Lords amendment 1B accordingly disagreed to.
Lords amendment 2B disagreed to.
Ordered, That a Committee be appointed to draw up Reasons to be assigned to the Lords for disagreeing to their amendments 1B and 2B;
That Leo Docherty, Alan Mak, James Sunderland, Suzanne Webb, Stephen Kinnock, Liz Twist and Carol Monaghan be members of the Committee;
That Leo Docherty be the Chair of the Committee;
That three be the quorum of the Committee.
That the Committee do withdraw immediately.—(Andrea Jenkyns.)
Committee to withdraw immediately; reasons to be reported and communicated to the Lords.
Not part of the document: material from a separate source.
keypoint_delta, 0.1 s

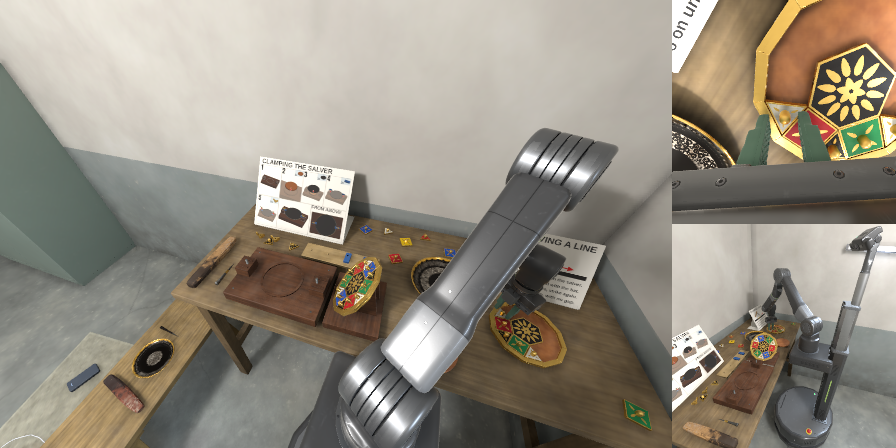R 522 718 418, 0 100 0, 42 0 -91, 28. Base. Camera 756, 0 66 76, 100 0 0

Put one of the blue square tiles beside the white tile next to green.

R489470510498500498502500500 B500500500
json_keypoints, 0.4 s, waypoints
We will now pause momentarily in order that people may leave the Chamber in a covid-safe manner.
Subsidy Control Bill (Programme) (No. 2)
Ordered,
That the Order of 22 September 2021 (Subsidy Control Bill (Programme)) be varied as follows:
Paragraphs (4) and (5) of the Order shall be omitted.
Proceedings on Consideration shall (so far as not previously concluded) be brought to a conclusion three hours after the commencement of proceedings on the Motion for this Order.
Proceedings on Third Reading shall (so far as not previously concluded) be brought to a conclusion four hours after the commencement of proceedings on the Motion for this Order.—(Paul Scully.)